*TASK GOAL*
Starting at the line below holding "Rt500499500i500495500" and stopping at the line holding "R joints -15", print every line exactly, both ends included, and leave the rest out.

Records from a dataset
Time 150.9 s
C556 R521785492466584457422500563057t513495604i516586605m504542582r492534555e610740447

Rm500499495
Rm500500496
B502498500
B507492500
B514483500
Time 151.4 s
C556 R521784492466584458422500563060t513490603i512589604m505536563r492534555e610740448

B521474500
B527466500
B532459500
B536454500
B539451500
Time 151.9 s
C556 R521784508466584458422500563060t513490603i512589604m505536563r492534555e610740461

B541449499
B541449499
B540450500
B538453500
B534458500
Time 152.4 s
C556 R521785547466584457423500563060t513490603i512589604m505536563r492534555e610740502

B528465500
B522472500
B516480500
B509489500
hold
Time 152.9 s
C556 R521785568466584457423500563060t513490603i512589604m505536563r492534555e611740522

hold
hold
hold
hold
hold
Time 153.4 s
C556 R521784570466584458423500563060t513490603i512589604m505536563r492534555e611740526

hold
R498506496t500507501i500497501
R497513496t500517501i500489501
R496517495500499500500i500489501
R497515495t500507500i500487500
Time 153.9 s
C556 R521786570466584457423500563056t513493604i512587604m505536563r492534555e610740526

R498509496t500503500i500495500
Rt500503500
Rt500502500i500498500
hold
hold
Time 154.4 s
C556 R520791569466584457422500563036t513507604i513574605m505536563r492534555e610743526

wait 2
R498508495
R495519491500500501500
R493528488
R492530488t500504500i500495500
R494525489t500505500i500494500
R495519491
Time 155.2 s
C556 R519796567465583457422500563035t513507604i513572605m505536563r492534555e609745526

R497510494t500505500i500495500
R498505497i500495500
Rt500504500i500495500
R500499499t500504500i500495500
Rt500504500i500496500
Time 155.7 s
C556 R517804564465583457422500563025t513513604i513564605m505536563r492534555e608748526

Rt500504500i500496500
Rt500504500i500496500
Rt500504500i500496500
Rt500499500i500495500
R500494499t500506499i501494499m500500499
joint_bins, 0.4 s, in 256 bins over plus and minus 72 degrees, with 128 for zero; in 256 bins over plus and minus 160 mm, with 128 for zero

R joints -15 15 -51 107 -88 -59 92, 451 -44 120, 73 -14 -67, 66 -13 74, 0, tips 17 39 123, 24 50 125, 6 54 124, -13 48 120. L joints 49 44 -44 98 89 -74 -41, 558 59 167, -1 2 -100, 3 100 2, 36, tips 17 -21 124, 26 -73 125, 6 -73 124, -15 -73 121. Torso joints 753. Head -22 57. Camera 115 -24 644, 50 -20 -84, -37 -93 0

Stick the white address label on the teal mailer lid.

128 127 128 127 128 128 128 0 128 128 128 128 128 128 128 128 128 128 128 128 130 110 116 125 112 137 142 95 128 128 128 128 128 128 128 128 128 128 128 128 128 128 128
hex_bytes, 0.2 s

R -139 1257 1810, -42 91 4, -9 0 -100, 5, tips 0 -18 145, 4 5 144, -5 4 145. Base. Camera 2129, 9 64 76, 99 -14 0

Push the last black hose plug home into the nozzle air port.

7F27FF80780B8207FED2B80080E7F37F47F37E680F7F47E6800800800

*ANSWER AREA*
Rt500499500i500495500
R500494499t500506499i501494499m500500499
joint_bins, 0.4 s, in 256 bins over plus and minus 72 degrees, with 128 for zero; in 256 bins over plus and minus 160 mm, with 128 for zero

R joints -15 15 -51 107 -88 -59 92, 451 -44 120, 73 -14 -67, 66 -13 74, 0, tips 17 39 123, 24 50 125, 6 54 124, -13 48 120. L joints 49 44 -44 98 89 -74 -41, 558 59 167, -1 2 -100, 3 100 2, 36, tips 17 -21 124, 26 -73 125, 6 -73 124, -15 -73 121. Torso joints 753. Head -22 57. Camera 115 -24 644, 50 -20 -84, -37 -93 0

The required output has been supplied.